The Cyprus wine museum was established on the 16th of November in 2004 by Anastasia Guy in memory of her parents and in the museum you will find out about the wine in Cyprus on a journey through 5.500 years of wine making history.
All the villages of the island that produce wine and their wineries arc mostly concentrated in the region of Limassol and Pafos; and the four big industries of wine are here in Limassol - KEO. SODAP, ETKO and LOEL. Here in Cyprus you will find Commandaria, which is a local famous wine and is made out of two varieties of vines - the xynisteri and the local black. Mavro. It's a dark flavored wine with a very sweet taste, which through the years has become really famous. The first name people used for it was Nama, but since the Medieval age when the military headquarters of St. John where on the island, and more specific at the Kolossi castle it was renamed to Commandaria; the reason was that the headquarters of St. John were called La Grande Commanderie and they used to export this wine to Jerusalem and instead of saying "the wine the Grande Commandarie brought" they changed it into Commandaria. This wine. Commandaria, was also served at the wedding of Richard the Lionheart to Berengaria at the Kolossi castle when he conquered the island in 1191.
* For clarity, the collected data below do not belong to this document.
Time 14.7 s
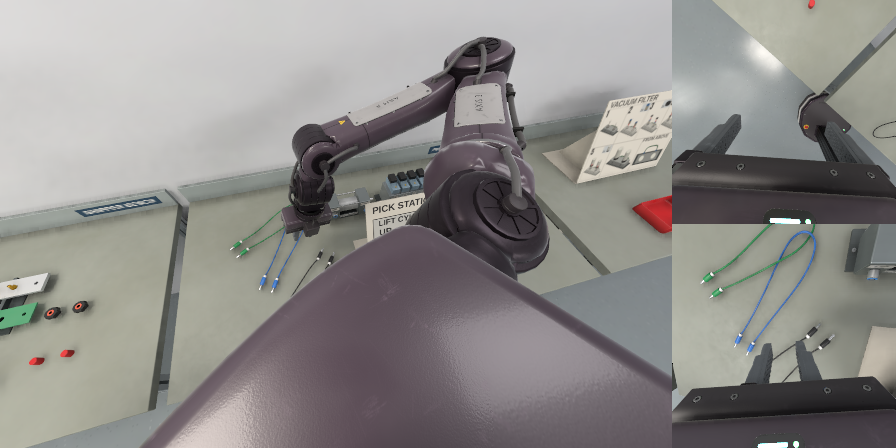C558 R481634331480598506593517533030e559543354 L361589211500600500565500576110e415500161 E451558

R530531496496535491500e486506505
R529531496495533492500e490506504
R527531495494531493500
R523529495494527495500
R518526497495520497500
The position of the museum, here in the village of Erimi, is really important: as it's between the castle of Kolossi and the Kourium amphitheatre. Also the road from here leads up to the roots of Troodos Mountain where all the wine villages are. Another reason is because here in Erimi, back in 1933, Porfyrios Dikaios - who was an archaeologist - found some fragments from jars after excavation. But only until 2005 - a year after the opening of the museum- an Italian scientist found out. after experiments, that the flasks contained tartaric acid, which you can find in wine; and most probably Commandaria was the wine they used to store in it. When she put the pieces together she made a flask, which is similar to an amphora; the difference is the handles. The flask is much older than the amphora as it's dated in 3500 b.c. So in conclusion Commandaria has a history of over 5000 years and that Erimi is the origin of wine in the Mediterranean. To make Commandaria, people did the harvest in September when the grapes were mature, then let them in the sun for natural dehydration for several days and then put them in the press where they got the juice and transported it into big containers for the fermentation.